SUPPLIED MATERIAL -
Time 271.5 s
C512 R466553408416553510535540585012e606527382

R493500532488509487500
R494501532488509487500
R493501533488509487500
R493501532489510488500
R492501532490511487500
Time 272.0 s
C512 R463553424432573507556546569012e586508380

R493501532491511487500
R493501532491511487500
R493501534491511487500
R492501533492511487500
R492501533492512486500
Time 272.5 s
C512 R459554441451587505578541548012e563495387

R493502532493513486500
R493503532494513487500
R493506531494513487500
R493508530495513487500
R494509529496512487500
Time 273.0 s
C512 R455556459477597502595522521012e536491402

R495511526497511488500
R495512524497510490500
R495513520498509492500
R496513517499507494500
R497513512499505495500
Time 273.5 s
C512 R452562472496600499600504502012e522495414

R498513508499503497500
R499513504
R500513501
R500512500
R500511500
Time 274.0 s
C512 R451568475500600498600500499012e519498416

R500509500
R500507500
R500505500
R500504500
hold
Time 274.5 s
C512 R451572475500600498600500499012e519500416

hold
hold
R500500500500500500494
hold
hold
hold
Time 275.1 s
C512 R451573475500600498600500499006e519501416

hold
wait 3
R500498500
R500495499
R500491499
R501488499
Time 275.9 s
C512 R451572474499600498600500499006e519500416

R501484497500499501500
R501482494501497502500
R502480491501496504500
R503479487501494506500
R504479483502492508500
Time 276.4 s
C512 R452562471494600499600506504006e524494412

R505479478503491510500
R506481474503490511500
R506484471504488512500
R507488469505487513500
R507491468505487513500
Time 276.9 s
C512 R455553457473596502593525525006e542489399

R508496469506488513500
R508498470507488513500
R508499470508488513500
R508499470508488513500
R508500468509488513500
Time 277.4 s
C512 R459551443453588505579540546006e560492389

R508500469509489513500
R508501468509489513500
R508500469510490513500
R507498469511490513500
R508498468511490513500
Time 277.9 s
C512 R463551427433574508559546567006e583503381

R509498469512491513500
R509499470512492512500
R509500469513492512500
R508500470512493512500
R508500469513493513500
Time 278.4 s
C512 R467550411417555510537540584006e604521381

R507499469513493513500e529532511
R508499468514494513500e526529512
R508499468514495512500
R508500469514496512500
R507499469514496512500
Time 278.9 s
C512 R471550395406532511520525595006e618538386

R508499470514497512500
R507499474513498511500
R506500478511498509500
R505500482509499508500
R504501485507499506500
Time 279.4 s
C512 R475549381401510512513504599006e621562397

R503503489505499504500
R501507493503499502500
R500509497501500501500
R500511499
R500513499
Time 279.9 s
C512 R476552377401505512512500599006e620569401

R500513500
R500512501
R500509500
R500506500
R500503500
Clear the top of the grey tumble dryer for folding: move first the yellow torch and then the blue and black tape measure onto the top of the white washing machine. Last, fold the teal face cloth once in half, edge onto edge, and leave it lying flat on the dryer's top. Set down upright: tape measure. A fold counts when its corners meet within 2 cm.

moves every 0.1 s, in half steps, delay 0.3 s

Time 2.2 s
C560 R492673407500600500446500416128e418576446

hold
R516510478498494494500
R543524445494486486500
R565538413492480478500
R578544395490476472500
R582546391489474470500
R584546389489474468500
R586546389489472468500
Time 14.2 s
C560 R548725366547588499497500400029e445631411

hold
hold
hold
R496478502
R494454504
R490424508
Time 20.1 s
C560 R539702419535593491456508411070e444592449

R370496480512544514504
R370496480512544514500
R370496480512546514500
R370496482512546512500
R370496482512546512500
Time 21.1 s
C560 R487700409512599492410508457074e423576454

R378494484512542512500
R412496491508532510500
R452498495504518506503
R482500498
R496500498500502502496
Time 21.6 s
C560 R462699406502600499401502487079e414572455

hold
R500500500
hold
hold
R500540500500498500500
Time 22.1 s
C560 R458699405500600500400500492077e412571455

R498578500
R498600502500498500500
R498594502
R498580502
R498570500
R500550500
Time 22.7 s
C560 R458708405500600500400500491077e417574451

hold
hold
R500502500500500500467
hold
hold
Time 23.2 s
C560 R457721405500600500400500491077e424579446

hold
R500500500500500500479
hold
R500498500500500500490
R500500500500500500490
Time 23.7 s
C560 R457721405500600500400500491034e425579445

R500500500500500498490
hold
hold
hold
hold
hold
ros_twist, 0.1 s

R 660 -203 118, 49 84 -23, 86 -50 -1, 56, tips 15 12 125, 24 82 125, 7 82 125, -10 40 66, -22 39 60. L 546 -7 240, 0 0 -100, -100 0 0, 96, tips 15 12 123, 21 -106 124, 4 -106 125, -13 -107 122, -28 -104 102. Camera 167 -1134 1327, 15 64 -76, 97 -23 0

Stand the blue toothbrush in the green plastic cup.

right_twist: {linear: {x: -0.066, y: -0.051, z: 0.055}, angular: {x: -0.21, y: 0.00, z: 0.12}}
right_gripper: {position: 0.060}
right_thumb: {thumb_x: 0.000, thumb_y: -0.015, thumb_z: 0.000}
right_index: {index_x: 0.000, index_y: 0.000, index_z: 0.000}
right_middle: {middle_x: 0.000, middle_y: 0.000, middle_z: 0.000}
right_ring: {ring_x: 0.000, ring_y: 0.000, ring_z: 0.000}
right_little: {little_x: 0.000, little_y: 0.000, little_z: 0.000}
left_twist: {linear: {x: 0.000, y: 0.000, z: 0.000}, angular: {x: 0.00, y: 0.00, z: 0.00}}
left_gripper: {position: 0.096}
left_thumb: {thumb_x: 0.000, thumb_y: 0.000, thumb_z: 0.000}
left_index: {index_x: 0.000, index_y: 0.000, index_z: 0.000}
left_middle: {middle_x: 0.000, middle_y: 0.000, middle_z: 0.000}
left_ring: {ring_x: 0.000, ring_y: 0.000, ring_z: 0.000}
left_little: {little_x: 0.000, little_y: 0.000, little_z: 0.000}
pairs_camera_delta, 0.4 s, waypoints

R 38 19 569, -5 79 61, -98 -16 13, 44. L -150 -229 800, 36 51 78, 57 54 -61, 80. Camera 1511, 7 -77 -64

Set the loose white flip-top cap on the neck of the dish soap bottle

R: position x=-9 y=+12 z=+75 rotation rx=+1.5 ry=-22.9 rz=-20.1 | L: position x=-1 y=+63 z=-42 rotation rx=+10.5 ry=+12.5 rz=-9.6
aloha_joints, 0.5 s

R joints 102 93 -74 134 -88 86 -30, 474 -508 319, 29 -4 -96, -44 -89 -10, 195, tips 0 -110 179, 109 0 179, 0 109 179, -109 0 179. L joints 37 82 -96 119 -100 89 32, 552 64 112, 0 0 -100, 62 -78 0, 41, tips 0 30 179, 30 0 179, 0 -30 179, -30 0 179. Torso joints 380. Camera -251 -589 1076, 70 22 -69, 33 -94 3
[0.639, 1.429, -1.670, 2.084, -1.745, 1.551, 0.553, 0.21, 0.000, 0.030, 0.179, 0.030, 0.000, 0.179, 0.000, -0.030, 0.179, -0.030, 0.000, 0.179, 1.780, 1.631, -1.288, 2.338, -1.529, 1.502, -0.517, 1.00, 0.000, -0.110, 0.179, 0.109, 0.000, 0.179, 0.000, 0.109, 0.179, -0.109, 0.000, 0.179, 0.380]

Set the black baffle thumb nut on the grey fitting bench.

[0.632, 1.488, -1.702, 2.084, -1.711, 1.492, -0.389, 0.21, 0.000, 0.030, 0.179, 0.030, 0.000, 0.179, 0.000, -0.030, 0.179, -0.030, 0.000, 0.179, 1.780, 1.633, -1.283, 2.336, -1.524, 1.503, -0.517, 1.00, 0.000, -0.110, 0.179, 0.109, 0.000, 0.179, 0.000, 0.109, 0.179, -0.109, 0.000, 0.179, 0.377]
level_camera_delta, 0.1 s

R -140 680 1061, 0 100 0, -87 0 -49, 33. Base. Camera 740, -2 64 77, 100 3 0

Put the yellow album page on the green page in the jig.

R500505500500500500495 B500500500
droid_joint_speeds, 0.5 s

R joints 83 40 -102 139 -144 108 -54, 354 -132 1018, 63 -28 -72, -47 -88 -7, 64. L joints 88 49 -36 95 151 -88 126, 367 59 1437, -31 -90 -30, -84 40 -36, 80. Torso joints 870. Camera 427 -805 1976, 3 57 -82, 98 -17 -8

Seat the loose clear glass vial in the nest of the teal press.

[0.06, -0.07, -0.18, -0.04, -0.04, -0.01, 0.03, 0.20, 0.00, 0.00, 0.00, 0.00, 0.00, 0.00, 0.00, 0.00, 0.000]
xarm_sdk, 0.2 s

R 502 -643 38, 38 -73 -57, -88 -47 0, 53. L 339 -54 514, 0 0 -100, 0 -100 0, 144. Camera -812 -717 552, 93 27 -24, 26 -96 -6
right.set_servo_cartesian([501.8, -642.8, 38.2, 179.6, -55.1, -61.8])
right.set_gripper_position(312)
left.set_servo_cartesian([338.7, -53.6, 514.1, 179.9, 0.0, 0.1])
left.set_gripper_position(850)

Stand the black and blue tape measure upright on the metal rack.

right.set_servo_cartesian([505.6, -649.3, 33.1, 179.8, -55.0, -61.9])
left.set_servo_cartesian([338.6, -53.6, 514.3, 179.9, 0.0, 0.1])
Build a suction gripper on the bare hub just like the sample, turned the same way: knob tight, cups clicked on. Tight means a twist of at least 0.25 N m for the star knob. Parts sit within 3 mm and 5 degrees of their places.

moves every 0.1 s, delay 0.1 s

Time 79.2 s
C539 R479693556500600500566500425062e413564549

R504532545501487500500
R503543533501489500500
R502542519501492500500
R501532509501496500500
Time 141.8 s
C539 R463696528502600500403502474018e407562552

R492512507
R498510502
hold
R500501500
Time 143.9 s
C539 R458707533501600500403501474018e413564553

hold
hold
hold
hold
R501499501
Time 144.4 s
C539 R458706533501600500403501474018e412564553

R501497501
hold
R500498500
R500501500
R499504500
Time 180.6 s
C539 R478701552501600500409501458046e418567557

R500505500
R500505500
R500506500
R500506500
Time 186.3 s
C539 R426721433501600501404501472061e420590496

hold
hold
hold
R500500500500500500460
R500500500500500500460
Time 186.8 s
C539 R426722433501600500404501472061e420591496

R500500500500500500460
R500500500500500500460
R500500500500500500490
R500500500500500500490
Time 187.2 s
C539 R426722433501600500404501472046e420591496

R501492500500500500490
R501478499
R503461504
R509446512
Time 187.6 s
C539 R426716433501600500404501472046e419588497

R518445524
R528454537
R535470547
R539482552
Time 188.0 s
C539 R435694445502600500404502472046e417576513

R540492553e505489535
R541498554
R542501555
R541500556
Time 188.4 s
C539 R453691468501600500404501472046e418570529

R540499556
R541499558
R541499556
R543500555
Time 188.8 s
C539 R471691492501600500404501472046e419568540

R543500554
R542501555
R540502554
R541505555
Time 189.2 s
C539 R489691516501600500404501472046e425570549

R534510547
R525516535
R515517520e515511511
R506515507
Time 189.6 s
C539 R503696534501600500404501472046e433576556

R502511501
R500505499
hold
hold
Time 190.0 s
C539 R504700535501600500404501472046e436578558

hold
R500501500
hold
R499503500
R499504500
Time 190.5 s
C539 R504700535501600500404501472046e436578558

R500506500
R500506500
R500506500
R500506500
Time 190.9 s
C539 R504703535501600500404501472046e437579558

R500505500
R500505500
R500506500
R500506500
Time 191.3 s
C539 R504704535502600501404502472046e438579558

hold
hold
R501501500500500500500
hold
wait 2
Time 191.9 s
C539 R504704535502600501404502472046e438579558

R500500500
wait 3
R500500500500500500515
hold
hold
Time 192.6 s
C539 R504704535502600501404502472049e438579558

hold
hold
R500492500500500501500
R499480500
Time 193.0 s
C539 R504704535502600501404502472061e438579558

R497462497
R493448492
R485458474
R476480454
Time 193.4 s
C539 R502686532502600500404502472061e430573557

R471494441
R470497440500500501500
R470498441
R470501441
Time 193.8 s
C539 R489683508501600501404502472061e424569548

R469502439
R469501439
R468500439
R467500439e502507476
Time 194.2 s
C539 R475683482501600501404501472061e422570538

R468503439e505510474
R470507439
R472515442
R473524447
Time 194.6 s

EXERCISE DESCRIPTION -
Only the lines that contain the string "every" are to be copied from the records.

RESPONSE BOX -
moves every 0.1 s, in half steps, delay 0.3 s
moves every 0.1 s, delay 0.1 s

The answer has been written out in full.